A TEENAGER who stole from a woman who had given her home was jailed for two-and-a-half year for what a judge called an appalling crime.

Shaun Metcalfe took the victim's bank card while she was asleep and withdrew money from her account.

Teesside Crown Court heard how he had not been staying at the house in Stockton, but sneaked in and stole a purse.

The following day, he frogmarched a man to his home to get his cashpoint card, while threatening to stab him and hit him with a house brick.

Metcalfe was said to have been born addicted to drugs, lived much of his life in care before being looked after by his grandmother, but when she died he was put in supervised accommodation until his 18th birthday last October.
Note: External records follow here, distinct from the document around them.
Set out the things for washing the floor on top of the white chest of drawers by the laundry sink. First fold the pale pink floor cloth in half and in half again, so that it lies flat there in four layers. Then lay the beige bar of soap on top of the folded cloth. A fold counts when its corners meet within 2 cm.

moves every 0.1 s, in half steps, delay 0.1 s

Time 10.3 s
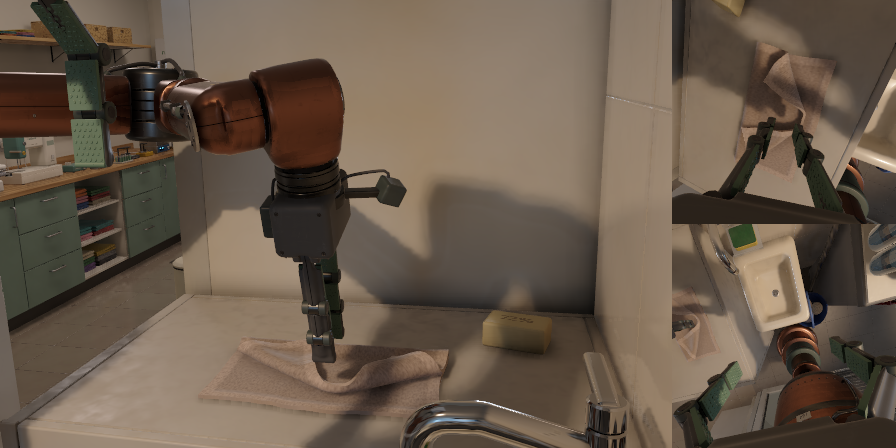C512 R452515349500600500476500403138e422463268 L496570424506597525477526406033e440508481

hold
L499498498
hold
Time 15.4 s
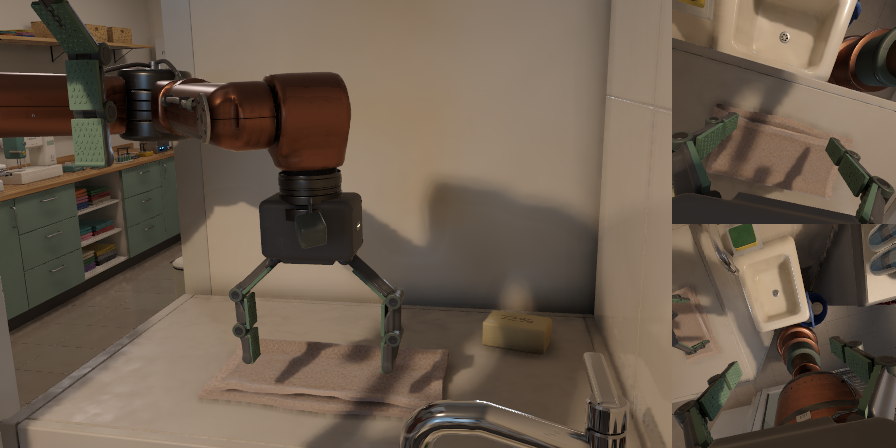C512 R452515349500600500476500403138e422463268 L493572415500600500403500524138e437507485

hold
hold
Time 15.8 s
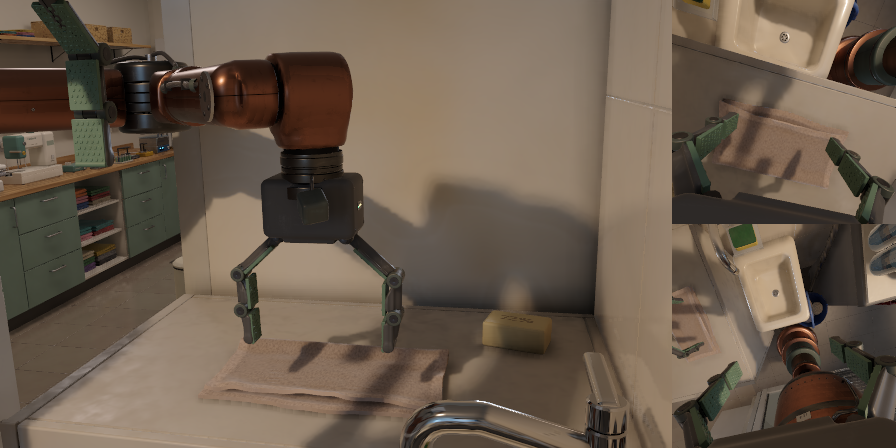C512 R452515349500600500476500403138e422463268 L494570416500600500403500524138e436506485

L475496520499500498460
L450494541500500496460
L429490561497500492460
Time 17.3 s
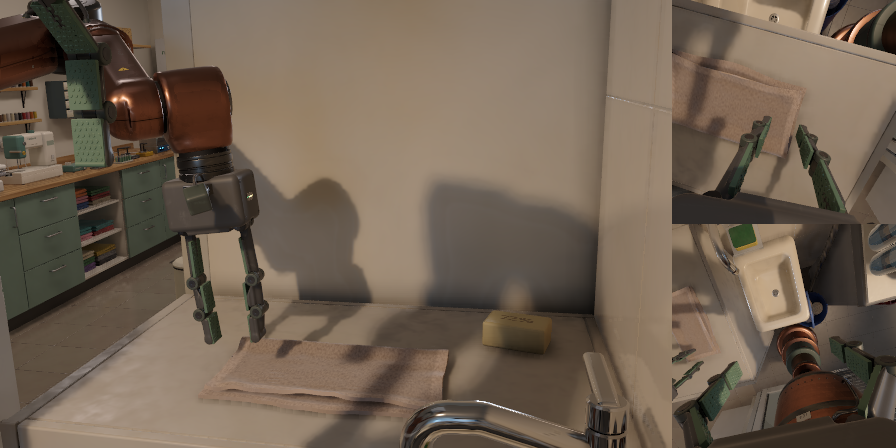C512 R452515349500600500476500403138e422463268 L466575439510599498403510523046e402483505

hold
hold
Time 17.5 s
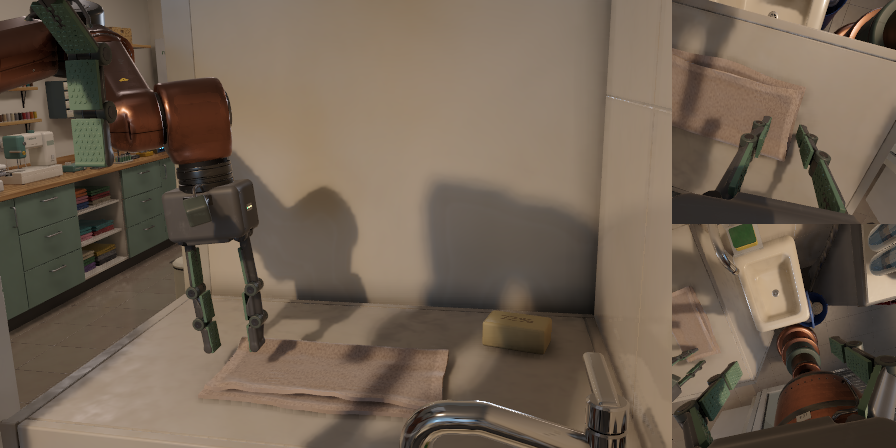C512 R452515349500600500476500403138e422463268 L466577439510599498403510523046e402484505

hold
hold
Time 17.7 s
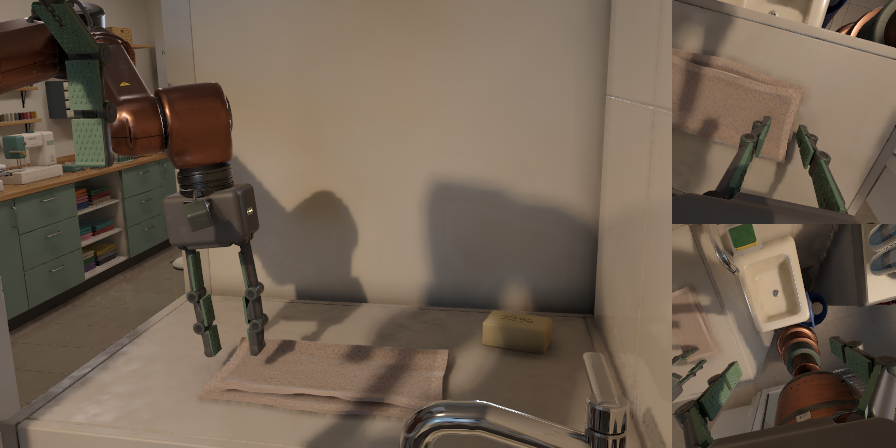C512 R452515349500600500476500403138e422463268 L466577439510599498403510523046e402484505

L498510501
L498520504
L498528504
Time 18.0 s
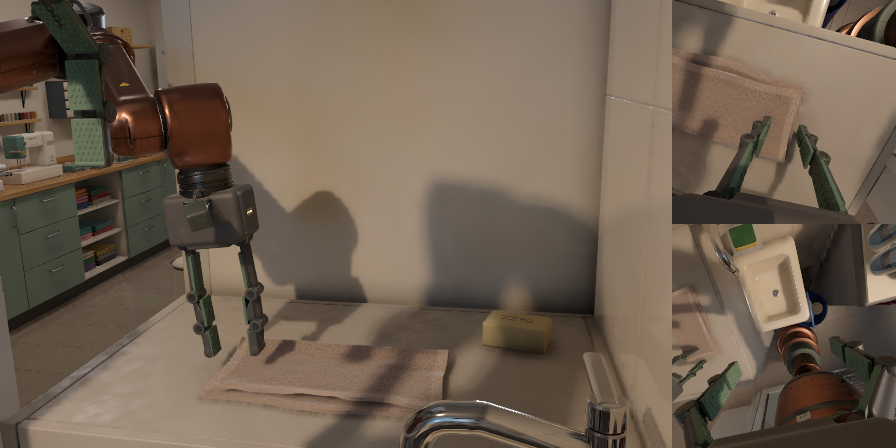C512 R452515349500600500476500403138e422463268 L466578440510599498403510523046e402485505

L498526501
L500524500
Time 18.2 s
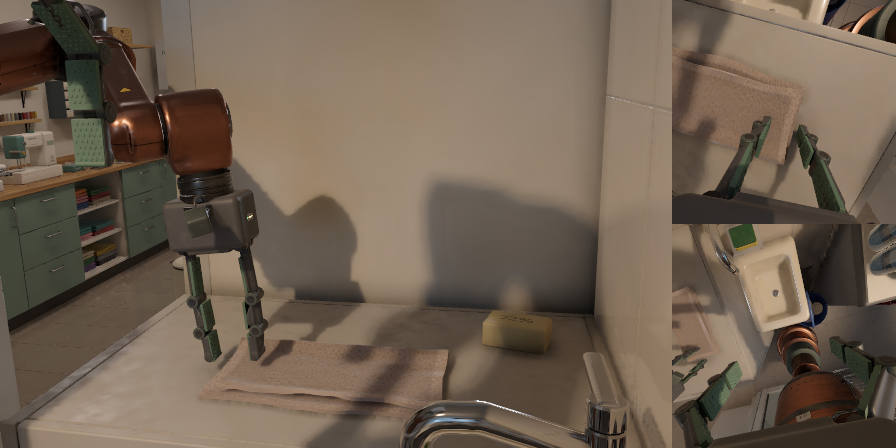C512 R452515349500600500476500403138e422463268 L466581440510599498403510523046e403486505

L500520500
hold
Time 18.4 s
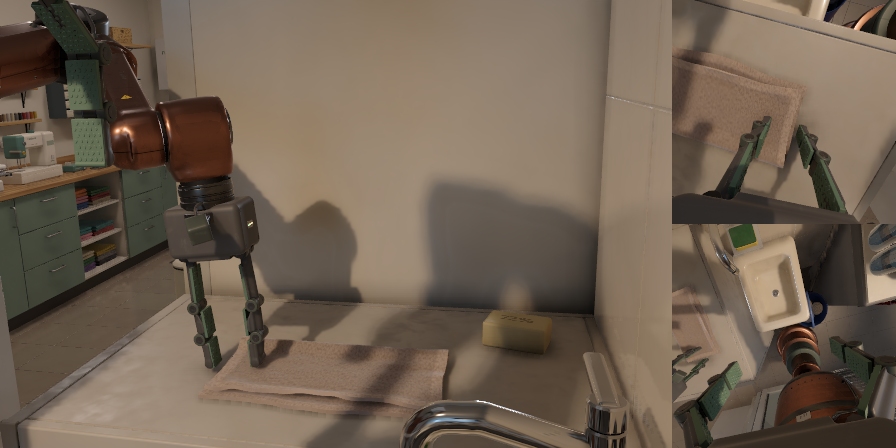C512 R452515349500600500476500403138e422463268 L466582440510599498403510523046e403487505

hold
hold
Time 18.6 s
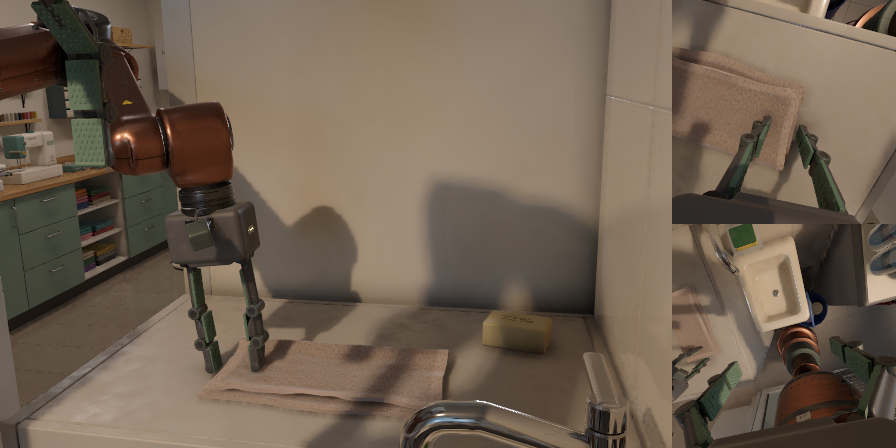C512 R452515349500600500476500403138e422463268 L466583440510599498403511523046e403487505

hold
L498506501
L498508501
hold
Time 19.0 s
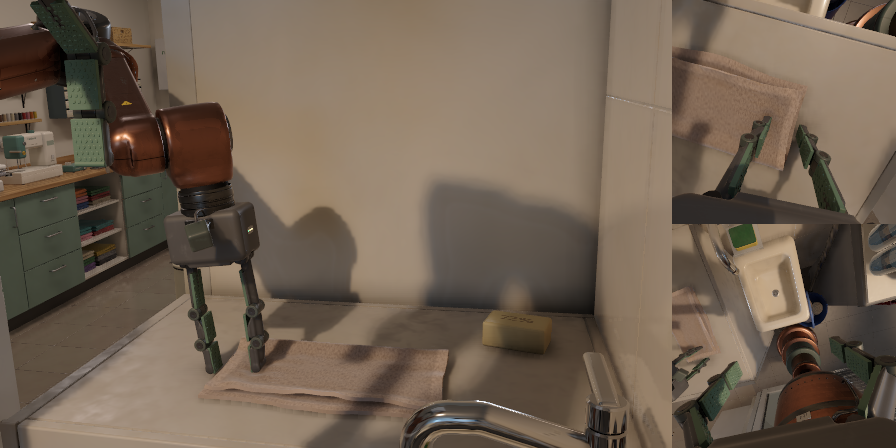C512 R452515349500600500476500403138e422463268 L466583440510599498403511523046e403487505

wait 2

The man he tried to rob had the presence of mind to pick up an old bank card that had been cancelled, so despite trying four different cashpoint machines, Metcalfe was unable to get any money.

The incident lasted 90 minutes, and the victim said in a statement that he was "shaken up, scared and upset" by the ordeal on February 22, and feared he would be assaulted.

Duncan McReddie, mitigating, told Judge Sean Morris: "There has been no input into Shaun Metcalfe's thinking, frame of mind, behaviour that any of the rest of normal society would recognise as good parenting.

"A young man largely left to his own devices, he started random drug-taking at a very young age.

"When a man of this age, for he is only just an adult, has grown up in that way, the court should have some understanding of how he has arrived where he is."

Metcalfe, of Yarm Road, Stockton, admitted charges of burglary, theft and attempted robbery.

Judge Morris told him: "It was an unpleasant breach of trust burglary where a woman who gave you a home was treated very badly by you.

"Sneaking into somebody's house who has sought to give you shelter is appalling.

"It is right to say you have had an appalling upbringing that's not your fault.

However lots of people in this world had terrible upbringings, and the vast majority do not turn to crime. Crime is a lifestyle choice. You have chosen it and you don't have to. You now have a very serious record."

Metcalfe has 25 other crimes to his name, including four burglaries.